Say I were a CTO (I’m nowhere near it), why would I choose GCP over AWS or Azure? Even if after doing a technical assessment and I thought that GCP was technically slightly better, if something happened, the first question I would be asked is “why did you choose GCP over AWS?”
No one would ever ask why you chose AWS. The old “no one ever got fired for buying IBM”.
Even if you chose Azure because you’re a Microsoft shop, no one would question your choice of MS. Besides, MS is known for thier enterprise support.
From a developer/architect standpoint, I’ve been focused the last year on learning everything I could about AWS and chose a company that fully embraced it. AWS experience is much more marketable than GCP. It’s more popular than Azure too, but there are plenty of MS shops around that are using Azure.
- Native integration with G-Suite as an identity provider. Unified permissions modeling from the IDP, to work apps like email/Drive, to cloud resources, all the way into Kubernetes IAM.
- Security posture. Project Zero is class leading, and there's absolutely a "fear-based" component there, with the open question of when Project Zero discovers a new exploit, who will they share it with before going public? The upcoming Security Command Center product looks miles ahead of the disparate and poorly integrated solutions AWS or Azure offers.

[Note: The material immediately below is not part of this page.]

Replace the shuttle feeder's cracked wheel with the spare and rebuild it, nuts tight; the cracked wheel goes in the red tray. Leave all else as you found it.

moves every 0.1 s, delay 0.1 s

- Cost. Apples to apples, GCP is cheaper than any other cloud platform. Combine that with easy-to-use models like preemptible instances which can reduce costs further; deploying a similar strategy to AWS takes substantially more engineering effort.
- Class leading software talent. Google is proven to be on the forefront of new CS research, then pivoting that into products that software companies depend on; you can look all the way back to BigQuery, their AI work, or more recently in Spanner or Kubernetes.
- GKE. Its miles ahead of the competition. If you're on Kubernetes and its not on GKE, then you've got legacy reasons for being where you're at.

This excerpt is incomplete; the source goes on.